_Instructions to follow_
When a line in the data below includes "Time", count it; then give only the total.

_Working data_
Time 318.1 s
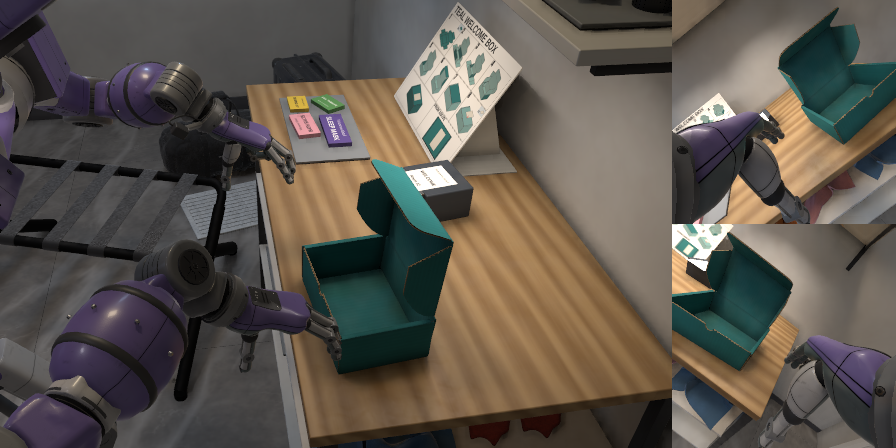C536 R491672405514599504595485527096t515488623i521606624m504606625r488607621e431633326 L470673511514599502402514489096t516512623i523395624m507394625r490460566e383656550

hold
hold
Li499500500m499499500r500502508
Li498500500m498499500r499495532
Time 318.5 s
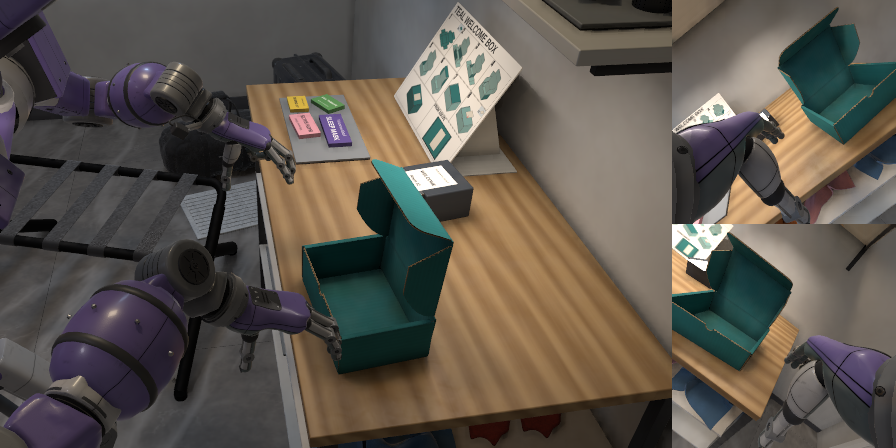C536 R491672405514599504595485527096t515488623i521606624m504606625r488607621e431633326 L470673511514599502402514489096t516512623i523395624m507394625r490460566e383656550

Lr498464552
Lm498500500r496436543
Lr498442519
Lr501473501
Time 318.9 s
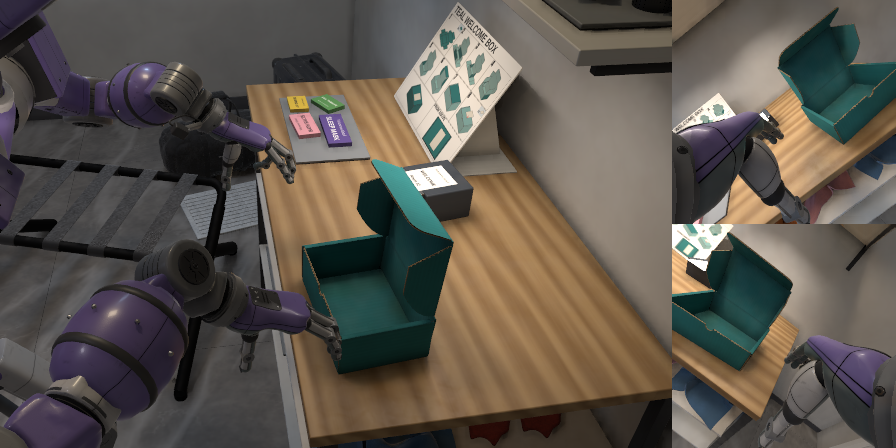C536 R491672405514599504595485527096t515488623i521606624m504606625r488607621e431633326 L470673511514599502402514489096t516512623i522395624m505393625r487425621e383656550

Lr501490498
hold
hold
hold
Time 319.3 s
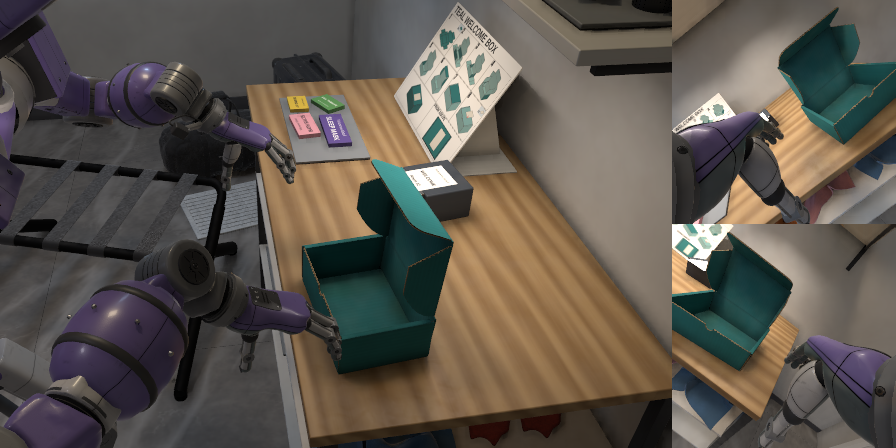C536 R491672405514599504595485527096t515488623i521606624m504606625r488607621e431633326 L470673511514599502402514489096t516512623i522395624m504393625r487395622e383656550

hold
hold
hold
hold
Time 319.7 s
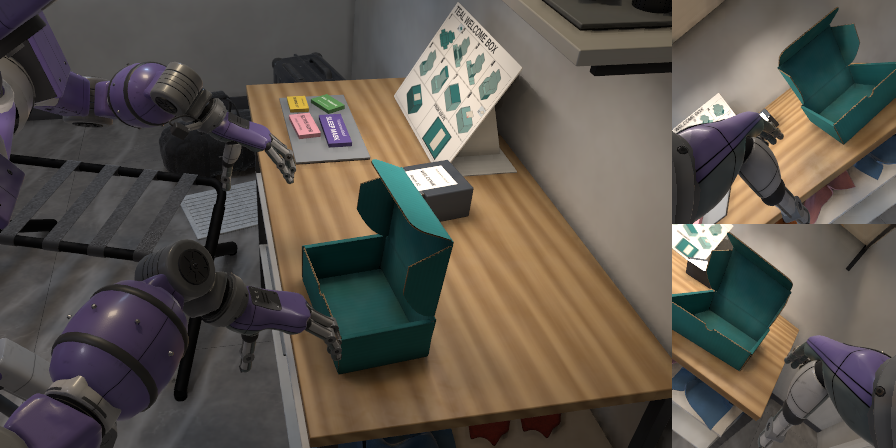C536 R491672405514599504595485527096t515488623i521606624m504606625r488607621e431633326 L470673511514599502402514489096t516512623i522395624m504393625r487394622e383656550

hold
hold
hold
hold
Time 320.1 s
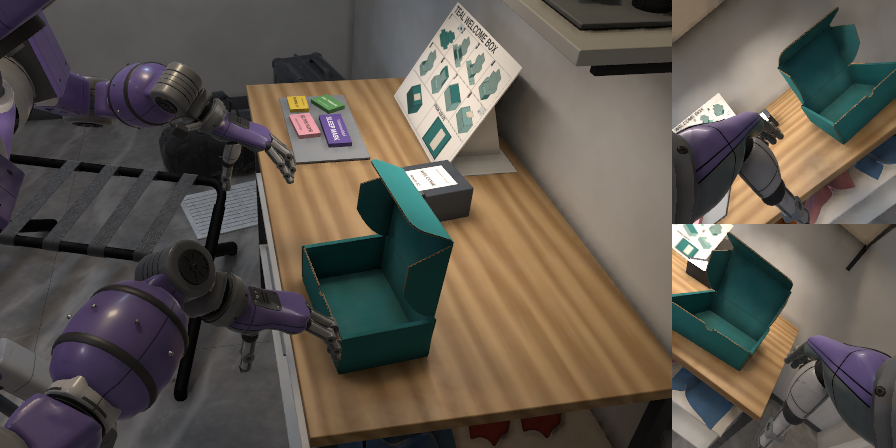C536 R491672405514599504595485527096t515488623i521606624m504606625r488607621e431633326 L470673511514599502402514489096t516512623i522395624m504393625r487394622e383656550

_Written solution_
6